🚨A catastrophic mistake that beginners make is trading futures contracts. Avoid falling into it🚨

Leverage of more than 20x and accelerating liquidation❌️

First, if you do not know what futures contracts mean,

It is a borrowing system where the amount to be traded is doubled, but on the condition that a liquidation price is set when the currency reaches a certain number according to the x you chose. For example, if you have a dollar and you want to double it to $20, you will choose x20 and you will trade with the borrowed amount, but the platform has a percentage of 0.01. If the liquidation price is reached, you lose the dollar, and if the deal rises, the profit is yours.

❌️It is not always recommended for beginners to enter a deal with this leverage because it is a big risk and can completely liquidate your balance if the liquidation price is reached.

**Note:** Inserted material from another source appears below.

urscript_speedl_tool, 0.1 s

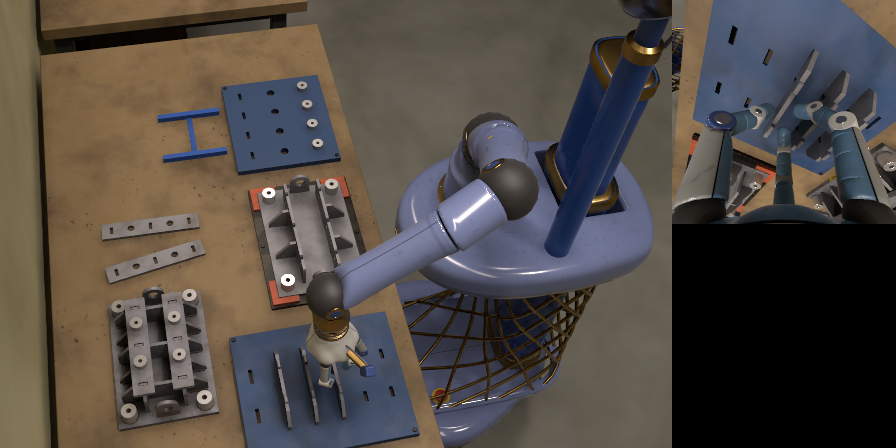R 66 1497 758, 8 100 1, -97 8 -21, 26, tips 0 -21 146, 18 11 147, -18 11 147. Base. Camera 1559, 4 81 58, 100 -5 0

There are several things that must be followed, otherwise you will lose a large percentage of your capital

First, when entering the deal, the leverage must be

10x or 15x so that if there is a sudden drop in the deal, there is a distance from the liquidation price and the risk is reduced.

Second, do not put all your capital, you must put 10%.

Third, trading must be isolated so that your basic capital is not entered and liquidated.

Fourth, you must study the market and follow the indicators and Japanese candles, especially the RIS momentum indicator.

Loss is always present and profit is present, but this field requires patience and learning, not luck.